RE: Distributed searches in Z39.50? from Alex Khokhlov on 2004-04-06 (www-zig@w3.org from April 2004)

From: Alex Khokhlov <alex@lib.msu.ru>
Date: Tue, 6 Apr 2004 19:55:41 +0400
To: "'Alan Kent'" <ajk@mds.rmit.edu.au>, "'ZIG'" <www-zig@w3.org>
Message-Id: <0404061944567000@mail.lib.msu.ru>
Hi Alan!

<warning> highly personal opinion </warning>

I don't know if my information will be of any help for you or not, but I
would like to briefly describe the project I've done for the Moscow State
University Scientific Library last year. It covers many of the questions
mentioned here. The aim of the project was to build a highly scalable
world-wide z39.50 search engine, and I think we've reached our goal. We have
created a free web-based library portal for searching Z39.50 servers that
can search more than 1500 catalogs in parallel. You can try it online here:
http://www.sigla.ru/?i18n=en.

The main problem for the working implementation of a world-wide distributed
search engine as we saw it from the beginning was mainly two-fold:
1. Current methods of querying many Z39.50 catalogs are no faster than the
slowest participating server, because gateway is waiting for all servers to
answer before presenting any records.
2. There are still major issues with interoperability between different
Z39.50 servers: access points and attribute combinations differ in different
implementations and databases. Each catalog requires its own customization
of gateway to produce good results.

Therefore, we have made 2 main decisions in our gateway design: 
1. It should be as much asynchronous and parallel as possible. As a result,
gateway should be able to display results as they come from each catalog and
work with each result set separately.
2. There should be some fully automatic and dynamic engine for query
reconfiguration if any search semantic problems arise. As a result, we have
implemented a scheme for dynamic query reformulation: unsupported access
points and/or attributes are simply removed from query, thus producing less
accurate result, but it's still better than plain 'diag error'. Actual field
experience showed that dropping unsupported pieces of query is justified: it
is the best thing that can be done in most situations that will produce the
best result possible according to the initial request.

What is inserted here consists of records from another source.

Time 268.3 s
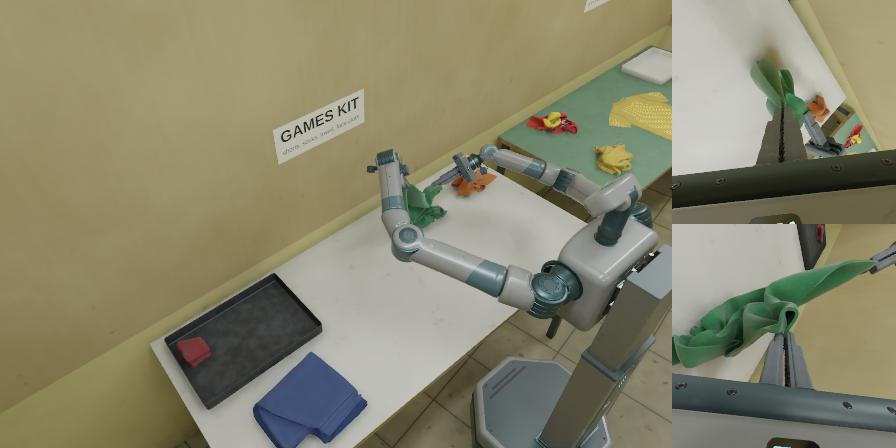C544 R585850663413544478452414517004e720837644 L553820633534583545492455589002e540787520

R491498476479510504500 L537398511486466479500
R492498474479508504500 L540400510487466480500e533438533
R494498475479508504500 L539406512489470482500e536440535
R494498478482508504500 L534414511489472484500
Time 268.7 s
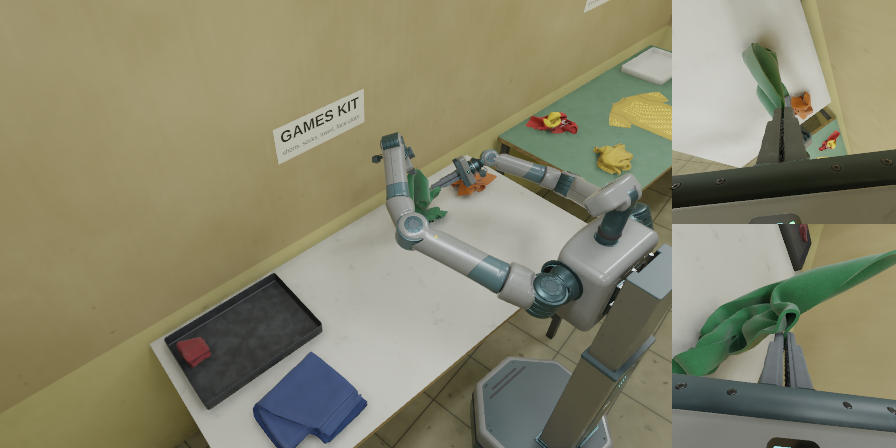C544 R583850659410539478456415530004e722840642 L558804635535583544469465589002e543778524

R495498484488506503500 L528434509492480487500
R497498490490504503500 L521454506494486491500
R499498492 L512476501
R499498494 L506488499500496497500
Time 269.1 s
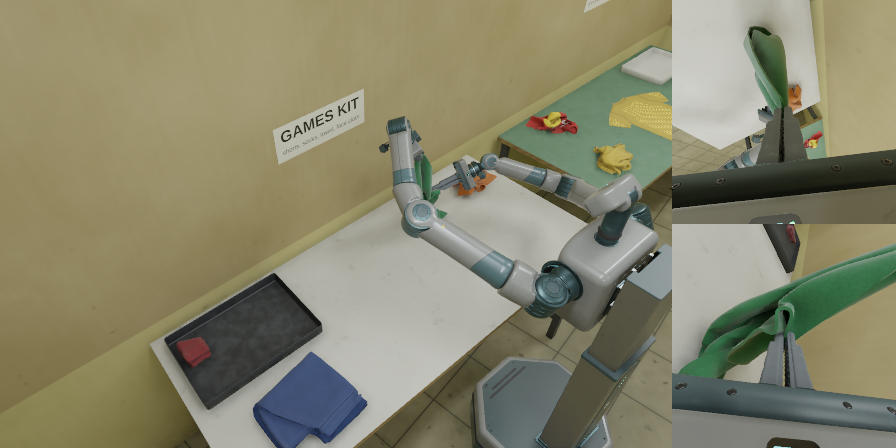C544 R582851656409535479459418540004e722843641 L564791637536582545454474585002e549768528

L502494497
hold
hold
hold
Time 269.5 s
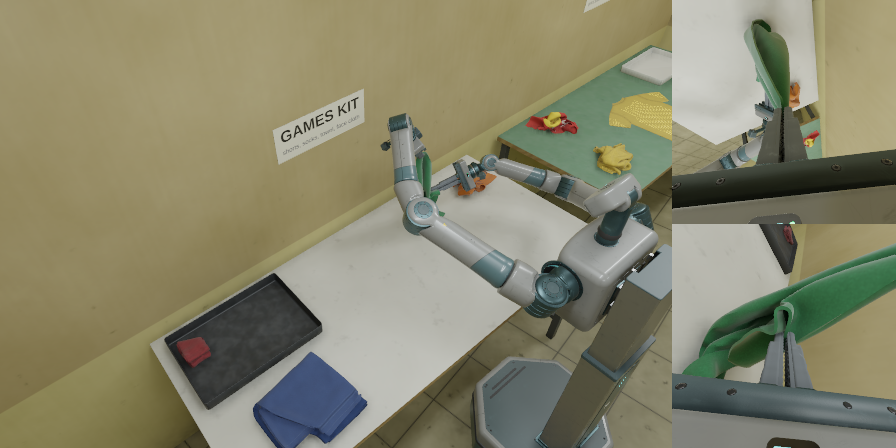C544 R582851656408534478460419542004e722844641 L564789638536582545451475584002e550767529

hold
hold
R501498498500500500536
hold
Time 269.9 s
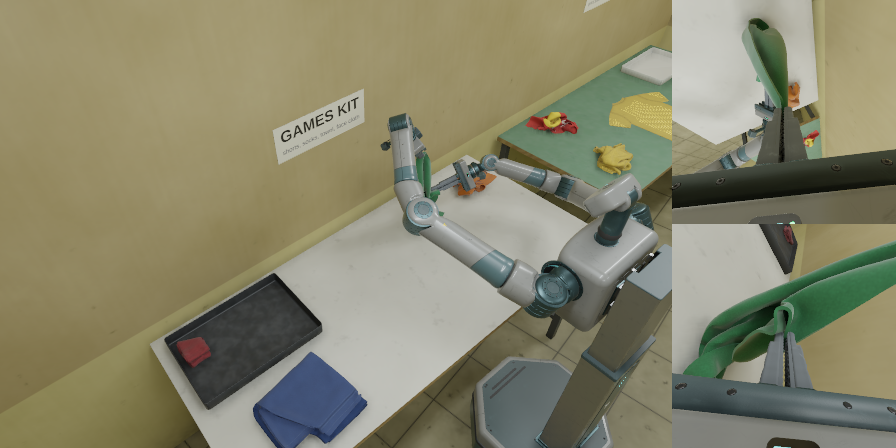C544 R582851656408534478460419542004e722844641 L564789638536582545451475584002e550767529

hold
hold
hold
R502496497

As for actual implementation, several interesting technical features were
implemented to build the final product. The asynchronous behavior was done
in a 'working thread pool' manner (active working threads, passive z39.50
connection objects). A pool is dynamically populated with threads as needed,
but can't grow over 1000 threads. Each thread is taking a task from a task
queue (one of the 'search', 'sort', 'fetch' or 'browse' for 1 catalog) and
performs necessary actions with remote catalogue in a standard synchronous
manner. Therefore there is no need for any additional developments in any of
existing Z39.50 servers. Any results those are already available are
immediately displayed to the user and can be used without waiting for all
distributed search to complete.

This asynchronous and separate processing of each catalogue also has another
nice aspect: there is no need for strict agreements on common decisions
between catalogues. Gateway uses the native format for bibliographic data
for each catalog, different character encoding schemes and query
reconfiguration is working with each catalog specifically.


So, my opinion about making distributed search in Z39.50 is the following:

1. Keep communication protocols as simple as possible - it will broaden its
usage and will allow more people to participate in building the
infrastructure

2. Search servers should only be responsible for a set of very simple and
independent small tasks - this will keep everything clear and allow more
optimization techniques to be applied in the future

3. Any sophistication or complexity of end-user solutions should be
implemented in portals, GUI applications & other similar client stuff.

This is how we can actually build a diverse distributed infrastructure of
information databases. Other methods are too complicated to be accepted by a
wider community. 

Therefore, there is actually no real need in 'partitial' results
implementation, except that you want to use other metasearch engine like
Sigla in your application. But is another question, and I'm now
investigating possible ways of doing this kind of thing as simple as
possible. I've already got some practical results you can try online - they
are implemented as an extension to SRU protocol. I can provide you with more
detailed information if you are interested.

Best regards, Alex Khokhlov.
Received on Tuesday, 6 April 2004 11:55:38 UTC